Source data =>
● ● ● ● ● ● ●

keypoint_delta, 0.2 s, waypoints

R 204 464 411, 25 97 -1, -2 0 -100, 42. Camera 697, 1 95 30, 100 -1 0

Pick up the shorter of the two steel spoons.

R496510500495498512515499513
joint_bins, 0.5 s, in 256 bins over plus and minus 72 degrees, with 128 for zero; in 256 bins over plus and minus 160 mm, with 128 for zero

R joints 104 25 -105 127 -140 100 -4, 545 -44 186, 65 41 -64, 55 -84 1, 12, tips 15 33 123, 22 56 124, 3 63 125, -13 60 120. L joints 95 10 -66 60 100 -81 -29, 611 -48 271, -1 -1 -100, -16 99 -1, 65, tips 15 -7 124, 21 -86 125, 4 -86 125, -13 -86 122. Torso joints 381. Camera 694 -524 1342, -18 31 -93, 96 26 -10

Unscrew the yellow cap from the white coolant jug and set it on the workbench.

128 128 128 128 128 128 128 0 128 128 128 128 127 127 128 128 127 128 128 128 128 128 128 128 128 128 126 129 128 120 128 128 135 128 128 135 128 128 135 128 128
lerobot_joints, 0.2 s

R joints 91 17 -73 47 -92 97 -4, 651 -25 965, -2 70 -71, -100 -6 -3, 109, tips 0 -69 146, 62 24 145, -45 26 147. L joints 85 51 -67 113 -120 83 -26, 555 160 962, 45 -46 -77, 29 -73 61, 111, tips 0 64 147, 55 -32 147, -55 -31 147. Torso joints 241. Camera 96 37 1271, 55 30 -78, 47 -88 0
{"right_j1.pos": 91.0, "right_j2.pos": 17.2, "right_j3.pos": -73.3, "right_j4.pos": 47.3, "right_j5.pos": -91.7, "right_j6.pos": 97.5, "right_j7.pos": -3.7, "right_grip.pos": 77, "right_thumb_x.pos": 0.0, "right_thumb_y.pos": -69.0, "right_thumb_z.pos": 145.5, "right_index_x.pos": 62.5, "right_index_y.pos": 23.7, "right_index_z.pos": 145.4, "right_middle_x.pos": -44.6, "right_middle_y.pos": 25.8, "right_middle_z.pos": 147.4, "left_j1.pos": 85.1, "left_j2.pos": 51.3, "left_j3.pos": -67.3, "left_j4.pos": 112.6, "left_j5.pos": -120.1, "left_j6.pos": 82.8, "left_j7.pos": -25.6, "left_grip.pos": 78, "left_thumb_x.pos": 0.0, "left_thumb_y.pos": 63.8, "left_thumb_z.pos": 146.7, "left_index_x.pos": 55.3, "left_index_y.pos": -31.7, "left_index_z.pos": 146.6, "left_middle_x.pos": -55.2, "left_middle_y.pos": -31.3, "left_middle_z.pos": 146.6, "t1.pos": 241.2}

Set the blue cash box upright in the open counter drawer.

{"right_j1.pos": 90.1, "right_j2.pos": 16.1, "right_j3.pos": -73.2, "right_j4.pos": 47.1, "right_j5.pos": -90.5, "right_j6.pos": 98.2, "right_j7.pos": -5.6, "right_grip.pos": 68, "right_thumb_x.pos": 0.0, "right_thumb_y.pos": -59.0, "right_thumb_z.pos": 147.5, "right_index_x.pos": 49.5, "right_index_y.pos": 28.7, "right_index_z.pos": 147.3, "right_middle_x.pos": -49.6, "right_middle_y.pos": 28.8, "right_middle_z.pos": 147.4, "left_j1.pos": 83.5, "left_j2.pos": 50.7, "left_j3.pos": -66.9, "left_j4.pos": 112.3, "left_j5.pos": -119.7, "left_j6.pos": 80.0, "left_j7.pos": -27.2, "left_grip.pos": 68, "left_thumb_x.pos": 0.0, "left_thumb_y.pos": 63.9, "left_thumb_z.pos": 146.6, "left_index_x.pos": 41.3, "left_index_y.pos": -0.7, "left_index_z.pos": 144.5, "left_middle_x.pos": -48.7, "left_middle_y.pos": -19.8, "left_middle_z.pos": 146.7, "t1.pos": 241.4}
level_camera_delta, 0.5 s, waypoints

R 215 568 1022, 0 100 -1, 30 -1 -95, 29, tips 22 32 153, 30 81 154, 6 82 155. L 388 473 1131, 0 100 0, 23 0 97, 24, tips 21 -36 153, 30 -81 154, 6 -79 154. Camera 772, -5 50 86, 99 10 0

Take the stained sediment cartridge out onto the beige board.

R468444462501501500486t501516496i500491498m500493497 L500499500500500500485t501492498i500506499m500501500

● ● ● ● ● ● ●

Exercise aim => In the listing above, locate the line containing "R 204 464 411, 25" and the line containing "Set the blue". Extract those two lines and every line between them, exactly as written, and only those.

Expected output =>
R 204 464 411, 25 97 -1, -2 0 -100, 42. Camera 697, 1 95 30, 100 -1 0

Pick up the shorter of the two steel spoons.

R496510500495498512515499513
joint_bins, 0.5 s, in 256 bins over plus and minus 72 degrees, with 128 for zero; in 256 bins over plus and minus 160 mm, with 128 for zero

R joints 104 25 -105 127 -140 100 -4, 545 -44 186, 65 41 -64, 55 -84 1, 12, tips 15 33 123, 22 56 124, 3 63 125, -13 60 120. L joints 95 10 -66 60 100 -81 -29, 611 -48 271, -1 -1 -100, -16 99 -1, 65, tips 15 -7 124, 21 -86 125, 4 -86 125, -13 -86 122. Torso joints 381. Camera 694 -524 1342, -18 31 -93, 96 26 -10

Unscrew the yellow cap from the white coolant jug and set it on the workbench.

128 128 128 128 128 128 128 0 128 128 128 128 127 127 128 128 127 128 128 128 128 128 128 128 128 128 126 129 128 120 128 128 135 128 128 135 128 128 135 128 128
lerobot_joints, 0.2 s

R joints 91 17 -73 47 -92 97 -4, 651 -25 965, -2 70 -71, -100 -6 -3, 109, tips 0 -69 146, 62 24 145, -45 26 147. L joints 85 51 -67 113 -120 83 -26, 555 160 962, 45 -46 -77, 29 -73 61, 111, tips 0 64 147, 55 -32 147, -55 -31 147. Torso joints 241. Camera 96 37 1271, 55 30 -78, 47 -88 0
{"right_j1.pos": 91.0, "right_j2.pos": 17.2, "right_j3.pos": -73.3, "right_j4.pos": 47.3, "right_j5.pos": -91.7, "right_j6.pos": 97.5, "right_j7.pos": -3.7, "right_grip.pos": 77, "right_thumb_x.pos": 0.0, "right_thumb_y.pos": -69.0, "right_thumb_z.pos": 145.5, "right_index_x.pos": 62.5, "right_index_y.pos": 23.7, "right_index_z.pos": 145.4, "right_middle_x.pos": -44.6, "right_middle_y.pos": 25.8, "right_middle_z.pos": 147.4, "left_j1.pos": 85.1, "left_j2.pos": 51.3, "left_j3.pos": -67.3, "left_j4.pos": 112.6, "left_j5.pos": -120.1, "left_j6.pos": 82.8, "left_j7.pos": -25.6, "left_grip.pos": 78, "left_thumb_x.pos": 0.0, "left_thumb_y.pos": 63.8, "left_thumb_z.pos": 146.7, "left_index_x.pos": 55.3, "left_index_y.pos": -31.7, "left_index_z.pos": 146.6, "left_middle_x.pos": -55.2, "left_middle_y.pos": -31.3, "left_middle_z.pos": 146.6, "t1.pos": 241.2}

Set the blue cash box upright in the open counter drawer.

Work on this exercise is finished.